Bulletproof Wireless Security (Chandra)

“BULLETPROOF WIRELESS SECURITY : GSM, UMTS, 802.11, and Ad Hoc Security (Communications Engineering)” (Praphul Chandra)

I asked for a review copy of this book because I understood it to be a guide to implementing security. The problem is that “implementing” is a loaded term. I wanted a book on how to set up and configure security, and Chandra’s written a book about how to engineer products that implement these solutions. In that light, this is an interesting book because it covers GSM, UMTS, and 802.11 security. The writing style is clear and direct. However, there’s a problem: for a book billed as comprehensive, there’s not enough depth to actually help an implementer build an implementation of any of these protocols. For example, the first 60 pages or so explain some basic security concepts and algorithms, and the next 25 pages cover how security protocols are applied at various OSI layers. There’s a chapter dedicated to GSM and UMTS security, and one on 802.11a/b/g security that (IMHO) pulls some punches about how bad WEP is.
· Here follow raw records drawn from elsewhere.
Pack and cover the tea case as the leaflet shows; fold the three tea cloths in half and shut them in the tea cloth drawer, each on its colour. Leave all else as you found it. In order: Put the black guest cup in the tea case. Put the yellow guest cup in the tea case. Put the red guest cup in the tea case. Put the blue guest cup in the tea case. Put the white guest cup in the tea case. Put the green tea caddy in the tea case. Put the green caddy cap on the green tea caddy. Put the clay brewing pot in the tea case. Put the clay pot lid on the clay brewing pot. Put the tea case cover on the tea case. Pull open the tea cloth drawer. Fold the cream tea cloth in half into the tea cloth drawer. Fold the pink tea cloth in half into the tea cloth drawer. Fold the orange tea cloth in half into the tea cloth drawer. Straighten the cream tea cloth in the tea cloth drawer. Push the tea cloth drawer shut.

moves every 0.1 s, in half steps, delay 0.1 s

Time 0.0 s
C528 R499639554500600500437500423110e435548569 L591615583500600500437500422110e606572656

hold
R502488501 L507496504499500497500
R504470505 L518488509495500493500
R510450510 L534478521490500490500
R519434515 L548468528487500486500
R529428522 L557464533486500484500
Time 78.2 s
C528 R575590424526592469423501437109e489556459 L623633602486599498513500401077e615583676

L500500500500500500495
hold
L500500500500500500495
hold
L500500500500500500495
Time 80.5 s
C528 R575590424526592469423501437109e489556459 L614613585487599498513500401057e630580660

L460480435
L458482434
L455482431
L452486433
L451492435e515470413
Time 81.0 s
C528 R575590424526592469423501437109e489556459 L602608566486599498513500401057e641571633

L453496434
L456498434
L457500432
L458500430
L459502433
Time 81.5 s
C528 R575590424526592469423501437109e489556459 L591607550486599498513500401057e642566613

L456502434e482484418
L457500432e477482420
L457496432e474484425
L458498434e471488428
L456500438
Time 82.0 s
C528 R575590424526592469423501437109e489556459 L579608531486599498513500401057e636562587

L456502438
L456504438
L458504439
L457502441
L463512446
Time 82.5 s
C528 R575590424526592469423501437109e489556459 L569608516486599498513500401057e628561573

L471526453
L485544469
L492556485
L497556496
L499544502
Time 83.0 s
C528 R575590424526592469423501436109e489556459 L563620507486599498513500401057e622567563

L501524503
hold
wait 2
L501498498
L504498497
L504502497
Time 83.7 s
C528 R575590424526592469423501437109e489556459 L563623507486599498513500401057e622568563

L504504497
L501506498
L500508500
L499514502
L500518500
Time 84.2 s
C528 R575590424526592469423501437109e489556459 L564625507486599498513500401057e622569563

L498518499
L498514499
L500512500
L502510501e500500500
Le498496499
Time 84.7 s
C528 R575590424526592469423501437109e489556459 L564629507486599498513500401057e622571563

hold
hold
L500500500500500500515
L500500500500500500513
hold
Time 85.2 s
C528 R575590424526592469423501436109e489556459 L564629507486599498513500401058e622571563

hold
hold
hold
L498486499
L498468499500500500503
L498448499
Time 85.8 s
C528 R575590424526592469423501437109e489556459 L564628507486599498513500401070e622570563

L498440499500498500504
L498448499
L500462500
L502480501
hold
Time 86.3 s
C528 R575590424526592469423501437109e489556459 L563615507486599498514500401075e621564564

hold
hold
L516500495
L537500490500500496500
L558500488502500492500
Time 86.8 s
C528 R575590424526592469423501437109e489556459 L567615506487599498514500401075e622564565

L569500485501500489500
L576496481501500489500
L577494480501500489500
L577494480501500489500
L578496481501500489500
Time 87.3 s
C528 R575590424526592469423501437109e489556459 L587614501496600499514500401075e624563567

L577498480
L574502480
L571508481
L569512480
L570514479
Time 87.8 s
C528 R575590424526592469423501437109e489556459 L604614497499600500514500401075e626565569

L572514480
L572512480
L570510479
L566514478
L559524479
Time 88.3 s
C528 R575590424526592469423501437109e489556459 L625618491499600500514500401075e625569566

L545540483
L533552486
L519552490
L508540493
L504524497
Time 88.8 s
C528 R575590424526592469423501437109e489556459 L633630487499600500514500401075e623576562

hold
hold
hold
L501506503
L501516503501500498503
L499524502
In a book targeted at implementation engineers, it would have been helpful for Chandra to go deeper into the reasons why we got stuck with such a crappy security implementation.

Overall, this book is probably most useful to those who need a quick survey-level introduction to wireless security because they’re working in the wireless industry. It’s pretty much useless for system administrators or developers (particularly because there’s only vestigial coverage of code security/quality issues) except for folks who have a general interest in the topic.